A liberdade não é dada, nem é absoluta. Precisamos trabalhar para isso.
Na parashá Va'era lemos pela
primeira vez, não sobre o Faraó endurecendo seu coração, mas sobre Elohim
fazendo isso: "Eu endurecerei o coração do Faraó", disse Elohim a
Moisés, "e multiplicarei Meus sinais e maravilhas na terra do Egito"
(Ex. 7:3). E assim, de fato, encontramos na sexta praga, furúnculos (Ex. 9:12),
na oitava, gafanhotos (Ex. 10: 1,20), e na décima, a morte dos primogênitos
(Ex. 11:10). Em cada caso, o endurecimento é atribuído a Elohim.
Daí o problema que perturbou os
sábios e comentaristas posteriores: se Elohim era a causa e Faraó apenas seu
veículo passivo, qual era o seu pecado? Ele não tinha escolha, responsabilidade
ou culpa. Os comentaristas dão uma ampla gama de respostas:
1: A perda do livre arbítrio do
Faraó durante as últimas cinco pragas foi uma punição por sua obstinação nas
cinco primeiras, onde ele agiu livremente. [1]
2: O verbo relevante não
significa "endurecer", mas "fortalecer". Elohim não estava
tirando o livre arbítrio de Faraó, mas, ao contrário, preservando-o em face dos
desastres devastadores que atingiam o Egito. [2]
3: Elohim é um parceiro em todas
as ações humanas, mas geralmente atribuímos um ato a Elohim se ele parecer
inexplicável em termos humanos comuns. O Faraó agiu livremente em todas as
partes, mas foi apenas durante as últimas cinco pragas que seu comportamento
foi tão estranho que foi atribuído a Elohim. [3]

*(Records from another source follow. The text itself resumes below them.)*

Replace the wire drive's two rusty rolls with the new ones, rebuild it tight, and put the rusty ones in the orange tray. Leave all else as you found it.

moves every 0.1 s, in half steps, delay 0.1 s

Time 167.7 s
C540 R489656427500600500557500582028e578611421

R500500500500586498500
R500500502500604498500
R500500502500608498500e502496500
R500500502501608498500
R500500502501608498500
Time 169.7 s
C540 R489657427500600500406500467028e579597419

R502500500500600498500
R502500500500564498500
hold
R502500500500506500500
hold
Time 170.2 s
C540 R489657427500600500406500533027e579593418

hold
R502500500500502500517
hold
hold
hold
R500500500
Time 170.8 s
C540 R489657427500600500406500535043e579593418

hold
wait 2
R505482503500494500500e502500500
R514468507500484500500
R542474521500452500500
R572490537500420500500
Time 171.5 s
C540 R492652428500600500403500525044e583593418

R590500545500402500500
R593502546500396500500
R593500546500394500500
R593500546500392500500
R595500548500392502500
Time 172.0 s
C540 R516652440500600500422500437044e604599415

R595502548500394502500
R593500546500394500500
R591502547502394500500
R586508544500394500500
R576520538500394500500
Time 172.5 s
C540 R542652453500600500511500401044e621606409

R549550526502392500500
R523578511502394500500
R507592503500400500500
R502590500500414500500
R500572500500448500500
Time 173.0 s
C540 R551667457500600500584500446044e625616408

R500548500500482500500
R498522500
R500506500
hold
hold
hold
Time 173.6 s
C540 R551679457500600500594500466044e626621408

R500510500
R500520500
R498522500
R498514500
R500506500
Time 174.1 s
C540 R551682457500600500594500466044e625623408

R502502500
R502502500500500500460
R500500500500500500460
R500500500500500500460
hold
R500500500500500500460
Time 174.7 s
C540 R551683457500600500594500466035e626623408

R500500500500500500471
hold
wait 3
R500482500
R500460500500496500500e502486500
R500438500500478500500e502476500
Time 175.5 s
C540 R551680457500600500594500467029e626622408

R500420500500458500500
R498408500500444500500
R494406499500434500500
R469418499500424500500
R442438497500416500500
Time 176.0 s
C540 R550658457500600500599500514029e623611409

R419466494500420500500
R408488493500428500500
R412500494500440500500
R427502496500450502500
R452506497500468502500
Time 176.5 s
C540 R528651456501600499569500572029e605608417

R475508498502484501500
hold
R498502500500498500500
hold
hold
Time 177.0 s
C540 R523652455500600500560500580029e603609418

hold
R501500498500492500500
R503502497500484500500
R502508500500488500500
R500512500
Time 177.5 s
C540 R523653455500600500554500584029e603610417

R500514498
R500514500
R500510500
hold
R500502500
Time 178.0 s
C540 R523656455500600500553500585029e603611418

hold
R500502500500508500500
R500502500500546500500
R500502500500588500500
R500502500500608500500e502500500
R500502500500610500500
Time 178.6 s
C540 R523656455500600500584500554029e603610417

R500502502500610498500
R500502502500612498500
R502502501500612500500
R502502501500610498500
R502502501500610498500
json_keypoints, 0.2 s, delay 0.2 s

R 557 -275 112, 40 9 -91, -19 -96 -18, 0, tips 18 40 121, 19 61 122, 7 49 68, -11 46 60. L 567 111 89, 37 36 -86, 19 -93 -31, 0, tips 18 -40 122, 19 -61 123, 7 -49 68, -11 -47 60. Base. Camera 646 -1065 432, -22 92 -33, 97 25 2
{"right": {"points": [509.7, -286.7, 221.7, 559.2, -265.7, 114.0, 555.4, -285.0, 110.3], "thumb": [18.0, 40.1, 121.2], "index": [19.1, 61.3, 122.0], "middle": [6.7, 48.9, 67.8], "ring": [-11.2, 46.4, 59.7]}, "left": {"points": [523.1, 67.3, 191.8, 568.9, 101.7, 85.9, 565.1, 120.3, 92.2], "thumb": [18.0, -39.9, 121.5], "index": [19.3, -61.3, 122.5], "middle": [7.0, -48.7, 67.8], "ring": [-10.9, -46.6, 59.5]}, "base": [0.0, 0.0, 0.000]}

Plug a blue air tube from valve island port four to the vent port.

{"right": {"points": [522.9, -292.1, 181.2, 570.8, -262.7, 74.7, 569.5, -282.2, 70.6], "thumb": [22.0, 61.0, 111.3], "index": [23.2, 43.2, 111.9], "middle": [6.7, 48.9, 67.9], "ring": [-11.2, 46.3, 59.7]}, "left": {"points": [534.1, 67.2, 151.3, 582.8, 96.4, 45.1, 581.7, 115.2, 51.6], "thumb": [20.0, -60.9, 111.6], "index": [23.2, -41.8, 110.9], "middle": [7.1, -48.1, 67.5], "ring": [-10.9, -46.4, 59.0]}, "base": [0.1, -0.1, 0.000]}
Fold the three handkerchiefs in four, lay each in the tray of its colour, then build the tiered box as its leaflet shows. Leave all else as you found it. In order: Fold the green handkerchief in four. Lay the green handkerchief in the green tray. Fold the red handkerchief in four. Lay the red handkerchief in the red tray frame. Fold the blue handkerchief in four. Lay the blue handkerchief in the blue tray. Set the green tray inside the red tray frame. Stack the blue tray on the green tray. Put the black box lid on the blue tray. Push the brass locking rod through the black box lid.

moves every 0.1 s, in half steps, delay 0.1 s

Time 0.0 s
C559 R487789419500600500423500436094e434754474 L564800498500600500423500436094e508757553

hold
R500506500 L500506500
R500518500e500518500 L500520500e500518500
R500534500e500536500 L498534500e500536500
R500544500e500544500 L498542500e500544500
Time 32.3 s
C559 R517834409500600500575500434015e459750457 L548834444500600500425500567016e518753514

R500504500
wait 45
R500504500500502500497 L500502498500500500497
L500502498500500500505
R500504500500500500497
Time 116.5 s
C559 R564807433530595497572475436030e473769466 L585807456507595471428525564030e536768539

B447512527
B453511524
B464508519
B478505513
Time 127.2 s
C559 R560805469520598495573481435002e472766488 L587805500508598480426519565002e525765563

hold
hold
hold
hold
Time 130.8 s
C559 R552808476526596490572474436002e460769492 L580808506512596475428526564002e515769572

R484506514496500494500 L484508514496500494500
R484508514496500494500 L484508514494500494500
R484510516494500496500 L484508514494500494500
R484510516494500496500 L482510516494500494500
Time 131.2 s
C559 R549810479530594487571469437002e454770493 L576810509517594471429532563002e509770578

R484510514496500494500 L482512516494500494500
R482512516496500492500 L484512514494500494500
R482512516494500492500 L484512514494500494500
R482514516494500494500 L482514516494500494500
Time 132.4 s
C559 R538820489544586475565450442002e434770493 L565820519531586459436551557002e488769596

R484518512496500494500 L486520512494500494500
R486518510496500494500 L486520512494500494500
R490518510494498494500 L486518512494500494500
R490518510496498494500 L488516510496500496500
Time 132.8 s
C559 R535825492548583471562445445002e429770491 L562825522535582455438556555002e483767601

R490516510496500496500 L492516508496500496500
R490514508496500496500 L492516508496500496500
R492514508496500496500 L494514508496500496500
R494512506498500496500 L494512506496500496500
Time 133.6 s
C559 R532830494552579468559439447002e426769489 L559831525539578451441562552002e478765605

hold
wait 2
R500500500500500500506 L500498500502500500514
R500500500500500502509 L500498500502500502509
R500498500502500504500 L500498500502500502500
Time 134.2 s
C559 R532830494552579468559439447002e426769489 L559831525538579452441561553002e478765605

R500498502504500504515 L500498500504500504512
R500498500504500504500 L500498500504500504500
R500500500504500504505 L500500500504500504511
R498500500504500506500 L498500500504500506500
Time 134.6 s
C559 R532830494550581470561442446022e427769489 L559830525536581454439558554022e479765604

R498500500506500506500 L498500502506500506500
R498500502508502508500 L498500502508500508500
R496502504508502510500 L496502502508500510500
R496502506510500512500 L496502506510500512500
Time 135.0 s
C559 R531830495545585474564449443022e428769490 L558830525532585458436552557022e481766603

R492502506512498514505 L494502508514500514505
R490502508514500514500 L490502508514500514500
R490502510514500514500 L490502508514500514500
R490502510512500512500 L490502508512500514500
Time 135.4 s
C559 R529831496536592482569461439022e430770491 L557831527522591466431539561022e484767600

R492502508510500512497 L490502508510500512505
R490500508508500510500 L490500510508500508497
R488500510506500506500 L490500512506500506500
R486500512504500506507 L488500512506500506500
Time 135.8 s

Observe como os comentaristas
relutaram em aceitar o texto na sua literalidade, e com razão, porque o
livre-arbítrio é uma das crenças fundamentais do Judaísmo. Maimônides explica o
porquê: Se não tivéssemos livre arbítrio, não haveria, diz ele, nenhum sentido
para os mandamentos e proibições, já que nos comportaríamos como fomos
predestinados, independentemente do que seja a lei. Nem haveria qualquer justiça
na recompensa ou punição, visto que nem o justo nem o transgressor são livres
para serem diferentes do que são. [4]
Portanto, o problema é antigo.
[5] Mas tornou-se muito mais saliente nos tempos modernos por causa do simples
acúmulo de desafios à crença na liberdade humana. Marx disse que a história é
formada pelo jogo das forças econômicas. Freud argumentou que somos o que somos
por causa de impulsos inconscientes. Os neodarwinistas dizem que,
independentemente de como racionalizamos nosso comportamento, fazemos o que
fazemos porque as pessoas que se comportaram dessa maneira no passado
sobreviveram para entregar seus genes às gerações futuras. Mais recentemente,
neurocientistas mostraram, usando varreduras de FMRI, que em alguns casos nosso
cérebro registra uma decisão até sete segundos antes de estarmos conscientes
dela. [6]
Tudo isso é interessante e
importante, mas os secularistas contemporâneos geralmente não conseguem ver o
que os antigos sábios sabiam: que, se realmente nos falta o livre-arbítrio,
todo o nosso senso do que é ser humano se desintegrará em pó. Existe uma
contradição flagrante no cerne de nossa cultura. Por um lado, os secularistas
acreditam que nada deve restringir nossa liberdade de escolher fazer o que
quisermos fazer, ou sermos o que quisermos, desde que não prejudiquemos os
outros. Seu valor supremo é a escolha autônoma. Por outro lado, os secularistas
nos dizem que a liberdade humana não existe. Por que, então, deveríamos invocar
a liberdade de escolha como um valor se, de acordo com a ciência, isso é uma
ilusão?
Se o determinismo rígido for
verdadeiro, não há razão para honrar a liberdade ou criar uma sociedade livre.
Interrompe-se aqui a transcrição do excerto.